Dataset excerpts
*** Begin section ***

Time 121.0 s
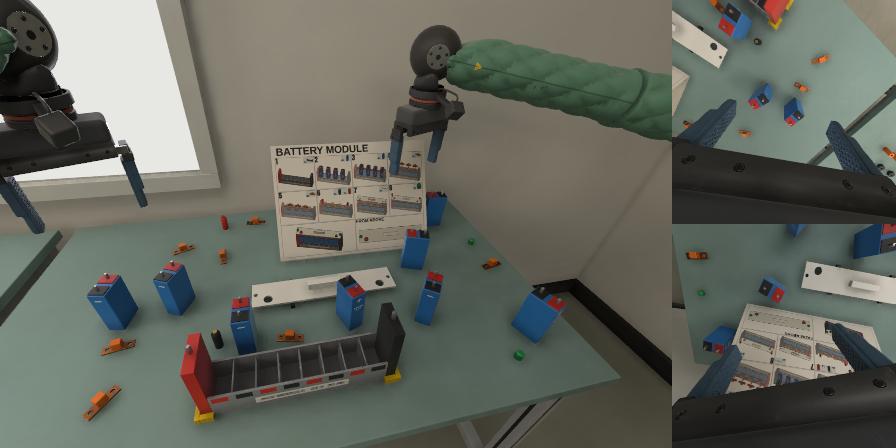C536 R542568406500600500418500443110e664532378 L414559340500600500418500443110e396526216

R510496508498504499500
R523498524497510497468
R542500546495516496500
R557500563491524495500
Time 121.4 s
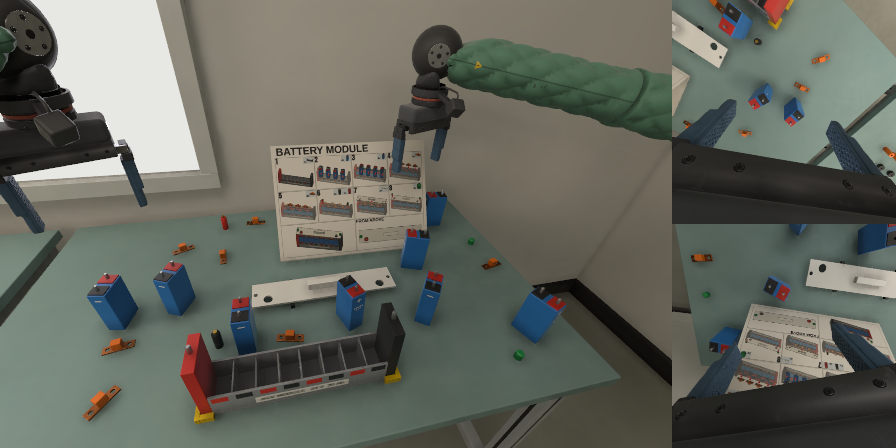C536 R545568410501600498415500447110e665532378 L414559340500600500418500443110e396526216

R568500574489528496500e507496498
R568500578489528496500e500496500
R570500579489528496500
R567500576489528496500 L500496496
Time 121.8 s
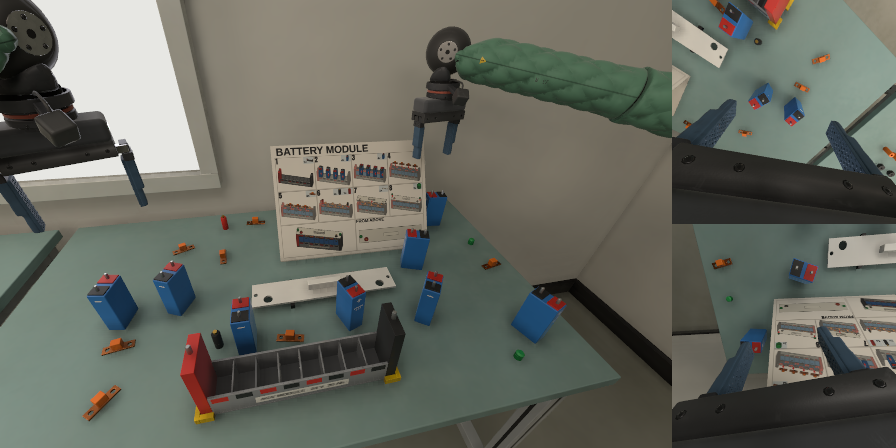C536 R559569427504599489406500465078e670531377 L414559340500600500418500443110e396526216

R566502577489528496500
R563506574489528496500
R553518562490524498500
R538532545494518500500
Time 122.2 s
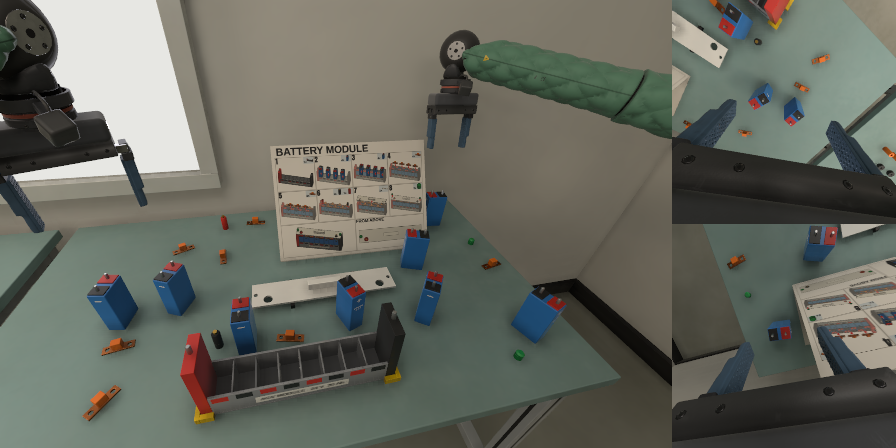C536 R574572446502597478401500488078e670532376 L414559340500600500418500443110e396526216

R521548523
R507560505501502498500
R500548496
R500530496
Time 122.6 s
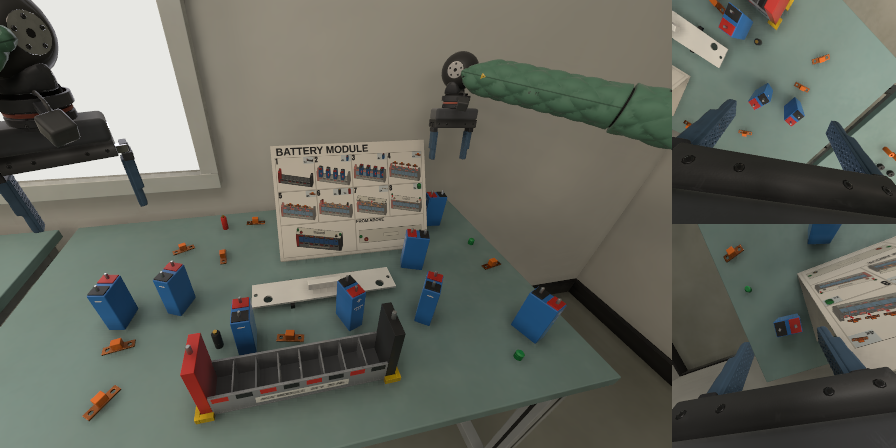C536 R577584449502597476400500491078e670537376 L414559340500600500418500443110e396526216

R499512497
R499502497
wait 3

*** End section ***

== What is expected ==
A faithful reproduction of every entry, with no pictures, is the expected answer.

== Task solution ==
Time 121.0 s
C536 R542568406500600500418500443110e664532378 L414559340500600500418500443110e396526216

R510496508498504499500
R523498524497510497468
R542500546495516496500
R557500563491524495500
Time 121.4 s
C536 R545568410501600498415500447110e665532378 L414559340500600500418500443110e396526216

R568500574489528496500e507496498
R568500578489528496500e500496500
R570500579489528496500
R567500576489528496500 L500496496
Time 121.8 s
C536 R559569427504599489406500465078e670531377 L414559340500600500418500443110e396526216

R566502577489528496500
R563506574489528496500
R553518562490524498500
R538532545494518500500
Time 122.2 s
C536 R574572446502597478401500488078e670532376 L414559340500600500418500443110e396526216

R521548523
R507560505501502498500
R500548496
R500530496
Time 122.6 s
C536 R577584449502597476400500491078e670537376 L414559340500600500418500443110e396526216

R499512497
R499502497
wait 3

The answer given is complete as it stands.